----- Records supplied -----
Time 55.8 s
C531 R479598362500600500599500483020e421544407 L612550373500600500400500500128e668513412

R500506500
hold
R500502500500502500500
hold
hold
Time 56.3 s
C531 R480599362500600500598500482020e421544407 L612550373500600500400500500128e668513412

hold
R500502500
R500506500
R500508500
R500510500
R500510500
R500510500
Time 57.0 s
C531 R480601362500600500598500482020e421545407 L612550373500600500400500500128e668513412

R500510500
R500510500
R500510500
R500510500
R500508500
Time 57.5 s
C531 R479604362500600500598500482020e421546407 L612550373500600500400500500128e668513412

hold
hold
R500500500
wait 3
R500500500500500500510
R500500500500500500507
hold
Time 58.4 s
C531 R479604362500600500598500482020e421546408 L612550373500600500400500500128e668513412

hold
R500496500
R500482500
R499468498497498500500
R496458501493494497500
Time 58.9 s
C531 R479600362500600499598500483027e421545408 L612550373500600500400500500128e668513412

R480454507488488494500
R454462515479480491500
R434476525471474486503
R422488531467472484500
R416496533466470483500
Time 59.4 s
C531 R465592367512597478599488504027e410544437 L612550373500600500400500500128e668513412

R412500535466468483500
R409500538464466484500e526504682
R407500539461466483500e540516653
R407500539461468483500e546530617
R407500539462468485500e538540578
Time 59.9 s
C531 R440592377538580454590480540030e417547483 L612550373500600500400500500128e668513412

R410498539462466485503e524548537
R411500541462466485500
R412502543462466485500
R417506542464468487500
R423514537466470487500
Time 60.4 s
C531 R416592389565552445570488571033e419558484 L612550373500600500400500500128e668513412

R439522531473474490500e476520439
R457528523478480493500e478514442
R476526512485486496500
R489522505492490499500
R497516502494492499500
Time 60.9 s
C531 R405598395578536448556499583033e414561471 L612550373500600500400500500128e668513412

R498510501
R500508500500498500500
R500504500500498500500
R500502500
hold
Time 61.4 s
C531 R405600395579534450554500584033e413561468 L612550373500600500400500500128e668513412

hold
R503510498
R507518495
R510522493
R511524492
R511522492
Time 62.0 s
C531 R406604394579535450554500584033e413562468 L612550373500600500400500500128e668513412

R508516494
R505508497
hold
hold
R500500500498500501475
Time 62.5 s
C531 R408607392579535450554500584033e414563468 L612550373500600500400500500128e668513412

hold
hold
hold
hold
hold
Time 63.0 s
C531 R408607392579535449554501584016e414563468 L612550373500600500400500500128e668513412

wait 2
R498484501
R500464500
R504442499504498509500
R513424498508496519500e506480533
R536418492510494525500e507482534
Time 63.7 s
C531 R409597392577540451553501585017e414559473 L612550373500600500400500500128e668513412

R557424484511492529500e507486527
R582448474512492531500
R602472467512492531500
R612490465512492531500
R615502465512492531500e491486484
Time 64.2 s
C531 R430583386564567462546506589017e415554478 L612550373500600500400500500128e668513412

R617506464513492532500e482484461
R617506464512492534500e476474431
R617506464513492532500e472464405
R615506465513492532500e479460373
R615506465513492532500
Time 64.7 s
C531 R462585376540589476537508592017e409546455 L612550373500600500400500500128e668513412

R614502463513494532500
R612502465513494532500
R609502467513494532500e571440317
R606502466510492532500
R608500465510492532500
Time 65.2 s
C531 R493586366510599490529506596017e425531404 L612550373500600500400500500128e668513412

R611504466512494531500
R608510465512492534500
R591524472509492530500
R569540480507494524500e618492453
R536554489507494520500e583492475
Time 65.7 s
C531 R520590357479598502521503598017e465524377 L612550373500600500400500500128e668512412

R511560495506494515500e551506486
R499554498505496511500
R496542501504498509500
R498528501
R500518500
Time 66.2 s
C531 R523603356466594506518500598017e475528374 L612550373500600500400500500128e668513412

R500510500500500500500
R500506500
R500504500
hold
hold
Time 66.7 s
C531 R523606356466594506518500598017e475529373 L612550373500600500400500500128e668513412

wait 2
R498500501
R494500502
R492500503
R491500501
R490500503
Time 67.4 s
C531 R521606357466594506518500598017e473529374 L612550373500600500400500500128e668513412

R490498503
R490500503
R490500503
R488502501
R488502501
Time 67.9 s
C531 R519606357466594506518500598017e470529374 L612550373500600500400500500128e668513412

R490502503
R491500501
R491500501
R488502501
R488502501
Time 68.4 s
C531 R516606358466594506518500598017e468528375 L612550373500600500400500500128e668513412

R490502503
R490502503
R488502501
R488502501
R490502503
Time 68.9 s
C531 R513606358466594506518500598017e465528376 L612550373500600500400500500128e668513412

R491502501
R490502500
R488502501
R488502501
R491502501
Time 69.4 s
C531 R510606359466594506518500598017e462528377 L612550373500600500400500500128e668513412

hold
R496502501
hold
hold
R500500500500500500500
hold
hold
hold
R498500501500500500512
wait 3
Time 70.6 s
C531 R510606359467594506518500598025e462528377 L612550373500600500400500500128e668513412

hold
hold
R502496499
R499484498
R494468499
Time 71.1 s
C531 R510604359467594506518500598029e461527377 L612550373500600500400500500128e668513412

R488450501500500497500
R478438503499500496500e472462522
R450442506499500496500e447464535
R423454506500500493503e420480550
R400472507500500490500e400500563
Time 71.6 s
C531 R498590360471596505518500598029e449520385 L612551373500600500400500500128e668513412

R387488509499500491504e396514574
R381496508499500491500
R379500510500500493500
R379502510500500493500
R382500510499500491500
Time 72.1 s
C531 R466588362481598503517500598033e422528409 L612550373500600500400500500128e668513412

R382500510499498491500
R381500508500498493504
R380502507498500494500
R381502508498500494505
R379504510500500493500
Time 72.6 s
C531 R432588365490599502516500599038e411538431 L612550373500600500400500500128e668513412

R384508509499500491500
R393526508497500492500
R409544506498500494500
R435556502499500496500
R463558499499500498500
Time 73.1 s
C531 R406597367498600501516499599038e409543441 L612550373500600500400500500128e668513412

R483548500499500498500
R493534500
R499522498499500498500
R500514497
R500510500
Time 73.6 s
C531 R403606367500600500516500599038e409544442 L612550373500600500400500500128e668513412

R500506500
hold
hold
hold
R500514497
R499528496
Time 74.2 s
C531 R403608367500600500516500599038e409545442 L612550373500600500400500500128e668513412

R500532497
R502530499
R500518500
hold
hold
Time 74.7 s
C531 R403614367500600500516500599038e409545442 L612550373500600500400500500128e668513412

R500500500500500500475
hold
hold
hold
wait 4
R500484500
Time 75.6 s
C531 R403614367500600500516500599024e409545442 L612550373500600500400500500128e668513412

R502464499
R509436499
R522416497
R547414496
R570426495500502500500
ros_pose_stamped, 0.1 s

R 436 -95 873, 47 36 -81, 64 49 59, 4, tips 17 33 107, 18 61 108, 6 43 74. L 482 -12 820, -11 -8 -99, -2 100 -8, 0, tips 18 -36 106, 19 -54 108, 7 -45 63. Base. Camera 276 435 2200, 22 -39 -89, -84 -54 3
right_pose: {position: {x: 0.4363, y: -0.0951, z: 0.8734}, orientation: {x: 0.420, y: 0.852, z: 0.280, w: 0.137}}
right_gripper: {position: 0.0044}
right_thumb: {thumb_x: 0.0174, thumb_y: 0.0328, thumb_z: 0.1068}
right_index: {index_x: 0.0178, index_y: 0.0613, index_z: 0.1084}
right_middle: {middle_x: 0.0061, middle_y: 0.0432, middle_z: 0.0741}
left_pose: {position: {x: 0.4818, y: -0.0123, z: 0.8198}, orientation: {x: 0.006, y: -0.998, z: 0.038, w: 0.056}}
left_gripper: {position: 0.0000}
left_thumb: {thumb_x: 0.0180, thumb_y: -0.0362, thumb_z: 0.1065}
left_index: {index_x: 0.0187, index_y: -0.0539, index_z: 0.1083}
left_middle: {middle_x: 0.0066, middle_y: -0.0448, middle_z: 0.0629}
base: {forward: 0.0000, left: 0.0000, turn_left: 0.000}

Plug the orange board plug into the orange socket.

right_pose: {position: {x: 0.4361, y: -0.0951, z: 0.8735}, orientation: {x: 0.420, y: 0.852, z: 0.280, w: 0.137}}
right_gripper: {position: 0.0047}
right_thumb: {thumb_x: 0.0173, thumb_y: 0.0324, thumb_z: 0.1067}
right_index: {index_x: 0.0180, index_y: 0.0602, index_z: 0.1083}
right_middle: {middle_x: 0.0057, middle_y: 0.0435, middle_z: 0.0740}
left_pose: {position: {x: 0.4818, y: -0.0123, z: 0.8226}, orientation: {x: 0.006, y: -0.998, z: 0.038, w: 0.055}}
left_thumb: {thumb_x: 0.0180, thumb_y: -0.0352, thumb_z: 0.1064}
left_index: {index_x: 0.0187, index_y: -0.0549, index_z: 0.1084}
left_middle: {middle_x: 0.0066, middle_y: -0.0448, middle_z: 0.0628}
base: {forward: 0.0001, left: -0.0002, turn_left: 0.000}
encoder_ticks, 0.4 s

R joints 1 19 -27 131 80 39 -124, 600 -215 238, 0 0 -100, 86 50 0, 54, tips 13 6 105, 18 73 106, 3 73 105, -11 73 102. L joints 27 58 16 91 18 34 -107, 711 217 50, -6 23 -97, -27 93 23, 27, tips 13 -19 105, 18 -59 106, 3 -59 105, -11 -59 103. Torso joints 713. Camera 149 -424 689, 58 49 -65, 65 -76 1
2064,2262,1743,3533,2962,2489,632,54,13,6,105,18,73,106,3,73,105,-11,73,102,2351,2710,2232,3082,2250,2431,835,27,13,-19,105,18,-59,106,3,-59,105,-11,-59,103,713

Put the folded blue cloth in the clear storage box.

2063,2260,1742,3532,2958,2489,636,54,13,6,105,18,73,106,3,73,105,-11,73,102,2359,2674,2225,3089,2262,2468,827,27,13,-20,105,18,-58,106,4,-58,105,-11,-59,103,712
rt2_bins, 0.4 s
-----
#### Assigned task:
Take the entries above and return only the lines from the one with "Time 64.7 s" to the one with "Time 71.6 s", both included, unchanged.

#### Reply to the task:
Time 64.7 s
C531 R462585376540589476537508592017e409546455 L612550373500600500400500500128e668513412

R614502463513494532500
R612502465513494532500
R609502467513494532500e571440317
R606502466510492532500
R608500465510492532500
Time 65.2 s
C531 R493586366510599490529506596017e425531404 L612550373500600500400500500128e668513412

R611504466512494531500
R608510465512492534500
R591524472509492530500
R569540480507494524500e618492453
R536554489507494520500e583492475
Time 65.7 s
C531 R520590357479598502521503598017e465524377 L612550373500600500400500500128e668512412

R511560495506494515500e551506486
R499554498505496511500
R496542501504498509500
R498528501
R500518500
Time 66.2 s
C531 R523603356466594506518500598017e475528374 L612550373500600500400500500128e668513412

R500510500500500500500
R500506500
R500504500
hold
hold
Time 66.7 s
C531 R523606356466594506518500598017e475529373 L612550373500600500400500500128e668513412

wait 2
R498500501
R494500502
R492500503
R491500501
R490500503
Time 67.4 s
C531 R521606357466594506518500598017e473529374 L612550373500600500400500500128e668513412

R490498503
R490500503
R490500503
R488502501
R488502501
Time 67.9 s
C531 R519606357466594506518500598017e470529374 L612550373500600500400500500128e668513412

R490502503
R491500501
R491500501
R488502501
R488502501
Time 68.4 s
C531 R516606358466594506518500598017e468528375 L612550373500600500400500500128e668513412

R490502503
R490502503
R488502501
R488502501
R490502503
Time 68.9 s
C531 R513606358466594506518500598017e465528376 L612550373500600500400500500128e668513412

R491502501
R490502500
R488502501
R488502501
R491502501
Time 69.4 s
C531 R510606359466594506518500598017e462528377 L612550373500600500400500500128e668513412

hold
R496502501
hold
hold
R500500500500500500500
hold
hold
hold
R498500501500500500512
wait 3
Time 70.6 s
C531 R510606359467594506518500598025e462528377 L612550373500600500400500500128e668513412

hold
hold
R502496499
R499484498
R494468499
Time 71.1 s
C531 R510604359467594506518500598029e461527377 L612550373500600500400500500128e668513412

R488450501500500497500
R478438503499500496500e472462522
R450442506499500496500e447464535
R423454506500500493503e420480550
R400472507500500490500e400500563
Time 71.6 s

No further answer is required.